Выбрать главу

========== Платить по счетам должен каждый ==========

Зная как выглядит смерть, её должно быть принять проще. И Хандан было легко. Она не помнила, как убили её родителей, но почему-то знала, что отцу перерезали горло, а мать ударили по лицу и уволокли прочь. Впрочем, тащить могли и её саму на тот мерзкий корабль с липким, пахнувшим гнилым деревом полом, со скрипящими мачтами и затёртыми парусами. Потом умер её сын. Он родился только в тот день, когда вступил на трон. Странно было смотреть на то, как растет ребёнок, которого она так любила, страшно было видеть, как этот же мальчик год от года переставал быть её сыном и превращался в наследника Османской Империи, в умертвлённого брата Султана. И этот свой титул Ахмед очень рано начал ценить куда больше, нежели всё то немногое, что могла дать ему Хандан. И он не был виноват перед ней. Османская империя дала ему родиться и решала, когда настанет час встретить великого Аллаха, она же заставляла его грёзить о восхождении на трон и готовила Ахмеда к последнему. Что же может дать мать кроме любви? И что значит любовь в отрыве от заботы, которую эта несчастная мать была лишена возможности подарить?
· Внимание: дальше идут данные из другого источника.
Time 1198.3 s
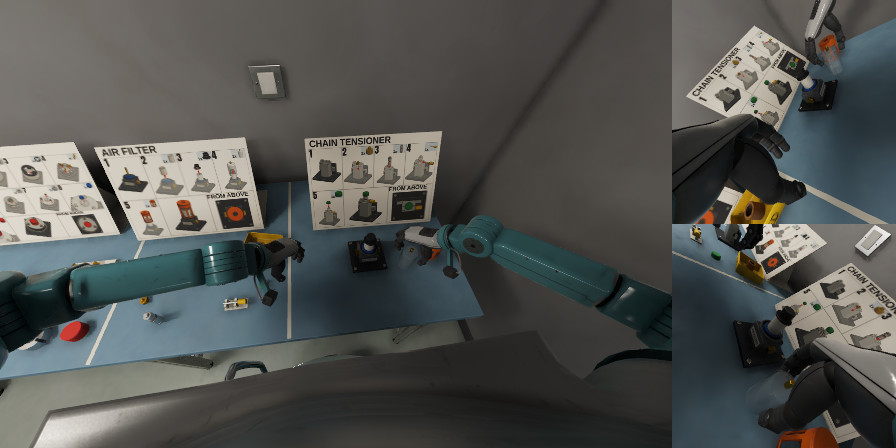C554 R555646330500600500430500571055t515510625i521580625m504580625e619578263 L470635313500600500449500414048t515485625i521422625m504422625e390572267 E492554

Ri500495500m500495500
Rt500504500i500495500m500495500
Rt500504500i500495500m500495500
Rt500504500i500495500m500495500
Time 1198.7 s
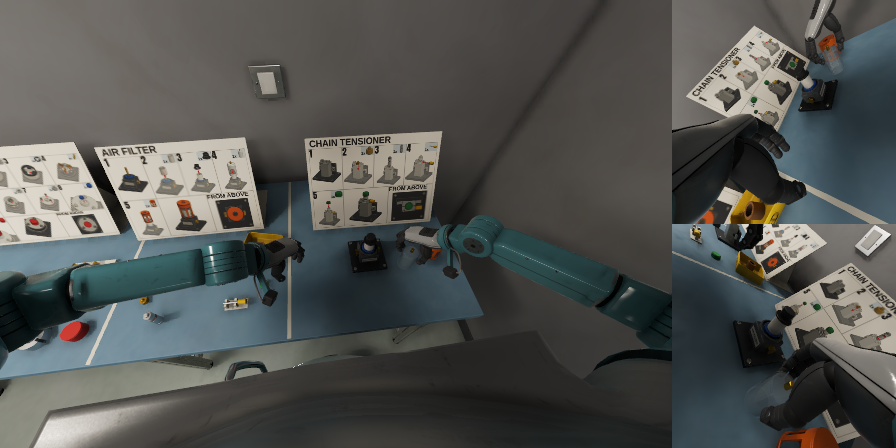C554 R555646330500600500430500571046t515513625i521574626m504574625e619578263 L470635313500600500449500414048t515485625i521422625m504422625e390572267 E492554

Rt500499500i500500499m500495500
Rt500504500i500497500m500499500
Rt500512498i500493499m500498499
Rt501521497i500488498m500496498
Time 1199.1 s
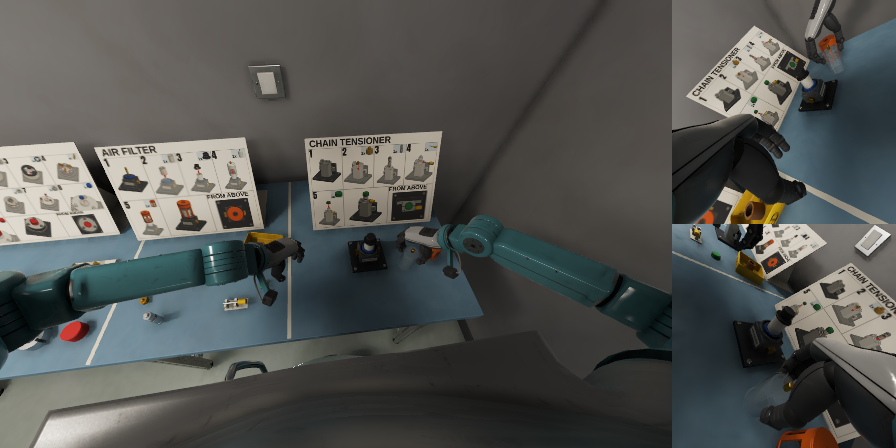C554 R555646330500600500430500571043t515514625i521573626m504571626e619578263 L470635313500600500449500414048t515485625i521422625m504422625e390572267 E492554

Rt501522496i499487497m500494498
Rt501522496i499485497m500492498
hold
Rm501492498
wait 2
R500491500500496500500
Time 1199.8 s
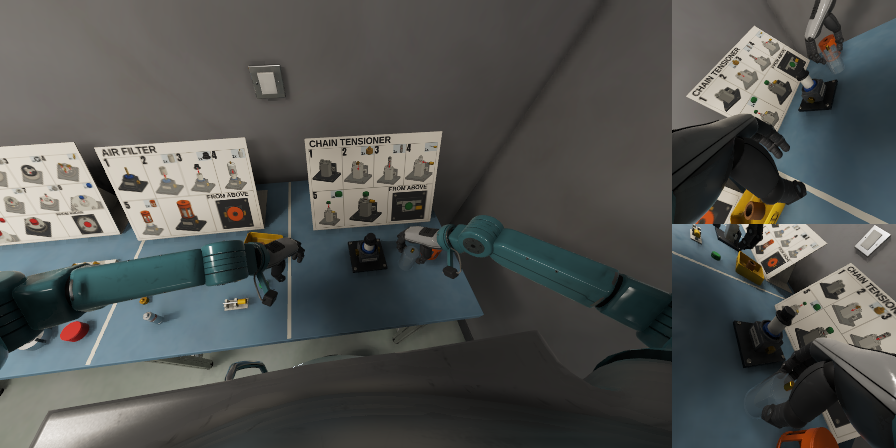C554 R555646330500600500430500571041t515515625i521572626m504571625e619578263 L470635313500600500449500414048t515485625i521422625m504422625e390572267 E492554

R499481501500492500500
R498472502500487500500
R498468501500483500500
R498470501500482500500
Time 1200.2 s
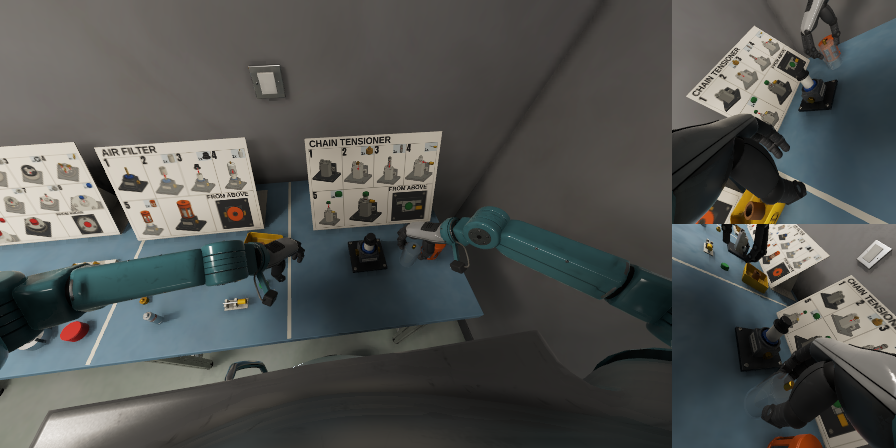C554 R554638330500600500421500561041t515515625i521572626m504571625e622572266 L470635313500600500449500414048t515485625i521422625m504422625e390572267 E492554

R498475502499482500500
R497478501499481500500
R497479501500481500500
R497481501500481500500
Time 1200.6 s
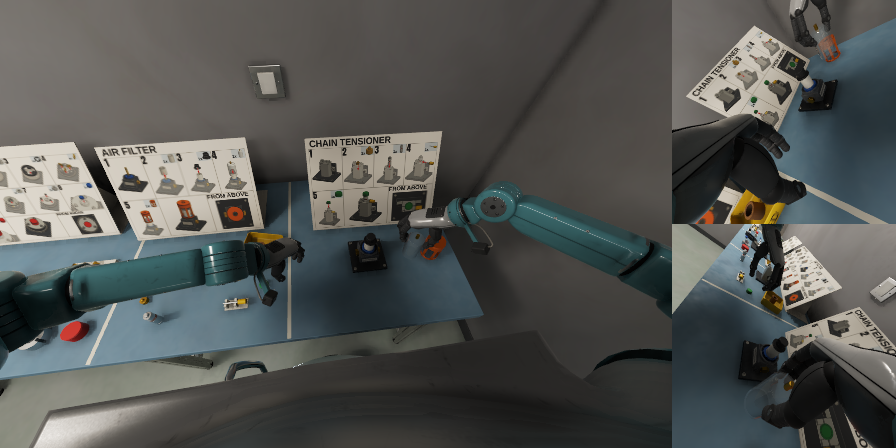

Ахмед был один. Всю жизнь. Много лет он провёл в страхе смерти, исходившей от брата, клявшегося пощадить его, и отца, которого должен был безмерно уважать и что хуже, и правда, уважал. Он был так воспитан, и Хандан была к тому причастна. Но, наверное, всё же она была права в том, что не стала прививать ненависть у мальчика ко всему живому, кроме себя самой. Хотя, кажется, теперь бы она поступила иначе и уже действовала против интересов Падишаха Османской Империи, бывшего по чудовищному совпадению ещё и её сыном. Единственным, несмотря на все попытки, ребёнком.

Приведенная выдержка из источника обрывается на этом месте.